Ahlak zabitleri metroya indi...
 

"Devletin sivil ahlak bekçileri", bu koalisyon o kadar tanıdık ki...


Ankaray’da sarılan çiftlere  ‘Ahlaka uygun davranmaları’ anonsu yapılınca sosyal medyada örgütlenenler ‘ahlak zabıtalığına soyunan zihniyeti’ protesto etme gerekçesiyle “öpüşme eylemi” düzenledi.

Kurtuluş Ankaray’da “öpüşme eylemi” sonrası bir grubun ellerinde satırlarla tekbir eşliğinde eylemcilere saldırdığı, saldırganların polisin müdahalesi sonrası taksilere binerek olay yerinden kaçtığına dair haberleri medyadan izledik. Bu yazının hazırlandığı saatlere kadar saldırganların yakalandığına dair bir haber gözümüze ilişmedi.

Medyanın büyük ölçüde magazinsel boyutu ile öne çıkardığı  “öpüşme eylemi”nin  insanların hayat tarzınayapılan müdahale boyutu ustalıkla perdelendi.

Bu yazıda okurun sabrını zorlamayı göze alarak, hayat tarzına müdahale ekseninde konuyu ele almaya çalışacağım.Bunun için biraz hafıza tazelemekte yarar var.
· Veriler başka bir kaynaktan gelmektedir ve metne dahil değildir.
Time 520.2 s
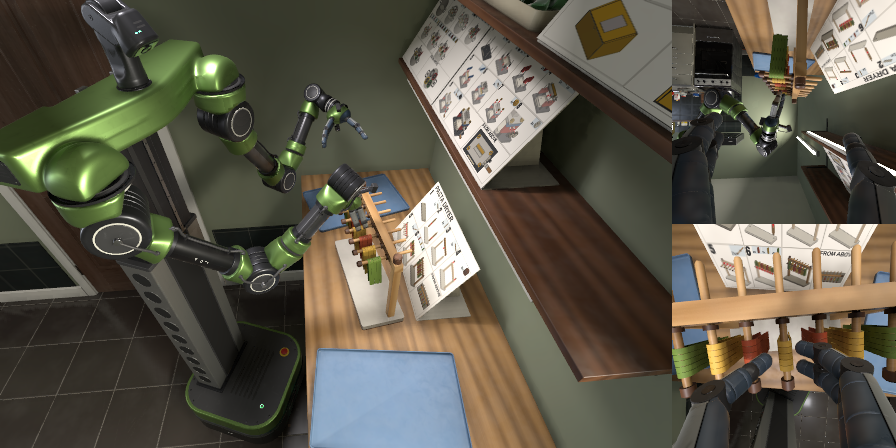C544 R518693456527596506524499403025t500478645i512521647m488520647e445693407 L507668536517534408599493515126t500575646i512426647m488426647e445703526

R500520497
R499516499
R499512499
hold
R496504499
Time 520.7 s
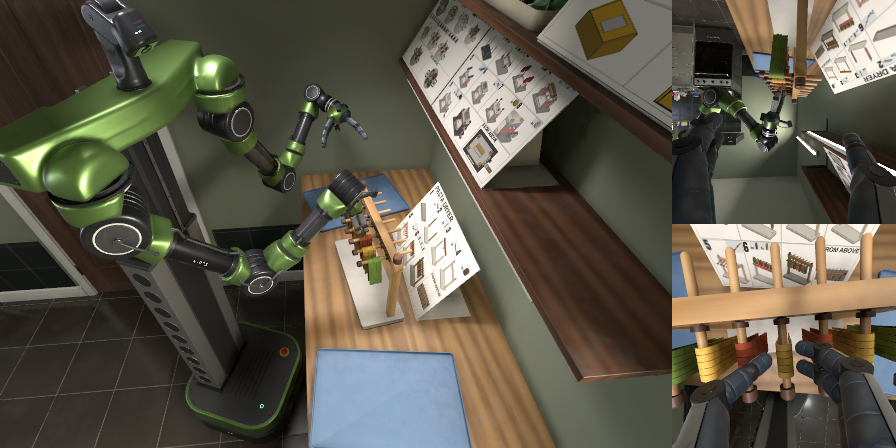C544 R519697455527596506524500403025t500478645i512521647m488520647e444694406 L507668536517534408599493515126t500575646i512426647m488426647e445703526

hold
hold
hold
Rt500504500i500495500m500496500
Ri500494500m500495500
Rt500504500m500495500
Kasım 2012’de Mardin Yeşilay Cemiyeti Müdürünün basında yer alan “Üniversiteli gençler Mardin’e Ahlaksızlık Getirdi” başlıklı açıklaması üzerine  ‘Devletiniz itinayla ahlakınızı korur’ başlığıyla yazdığım yazıda söz ettiğim “..Kafasında kurduğu hayatı topluma dayatacak, sosyal yaşama, insanların özel hayatına müdahale etmeyi olağan görecek kadar izandan yoksunlar.(İlgili yazı için buraya tıklayınız)” diyerek “ahlak bekçiliğine soyunanları” betimlemiştim.
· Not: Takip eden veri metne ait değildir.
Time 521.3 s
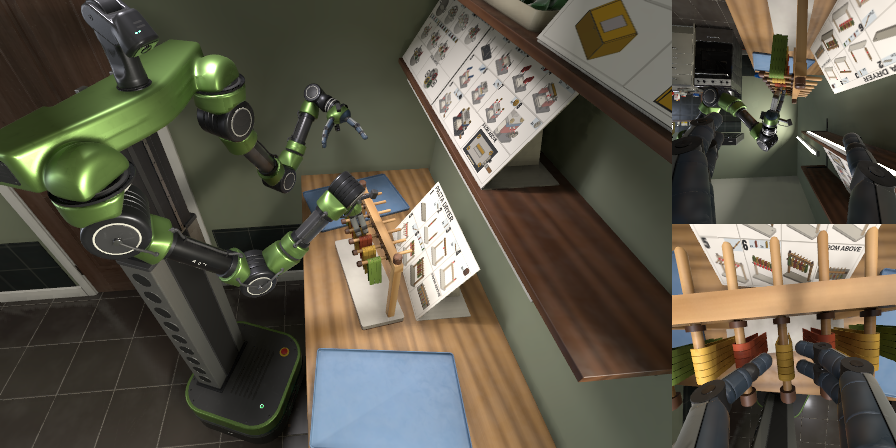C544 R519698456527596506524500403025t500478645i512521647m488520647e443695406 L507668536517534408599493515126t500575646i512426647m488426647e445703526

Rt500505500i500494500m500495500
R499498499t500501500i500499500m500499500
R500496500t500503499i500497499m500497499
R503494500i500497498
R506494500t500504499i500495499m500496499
İlgili yazımda devletin resmi görevlilerinin “ahlak zabıtalığı” örneklerini derleyerek; “rahat olun devletiniz itinayla ahlakınızı korur” demiştim.

Ankaray’da yaşanan anons skandalından sonra sosyal medyada örgütlenerek –kimse kusura bakmasın-  insanların hayatına sözlü müdahale etme sığlığına ciddi ve saygı uyandıracak tepki vermek yerine “öpüşme eylemi” örgütleyenlerin, “aynı sığlıkta” yanıt vermesi bir anlamda anonsçu/ahlakçı zihniyetin toplumun genel kabulleri ekseninde onay görmesine hizmet etti.

Bu olayda asıl üzerinde durulması gereken “devletin resmi ahlak bekçilerinin” yanında “öpüşme eylemcilerine” saldıran “devletin sivil ahlak bekçilerinin” sahneye çıkması ki, izdüşümlerinin rollerini geçmişte devletin(e)/devletin kirli karanlık işlerine/devlete egemen olan zihniyetin kabullerinden toplumsal hafızamızda yer alan yüzlerce olumsuz örnekten tanıyor/biliyoruz.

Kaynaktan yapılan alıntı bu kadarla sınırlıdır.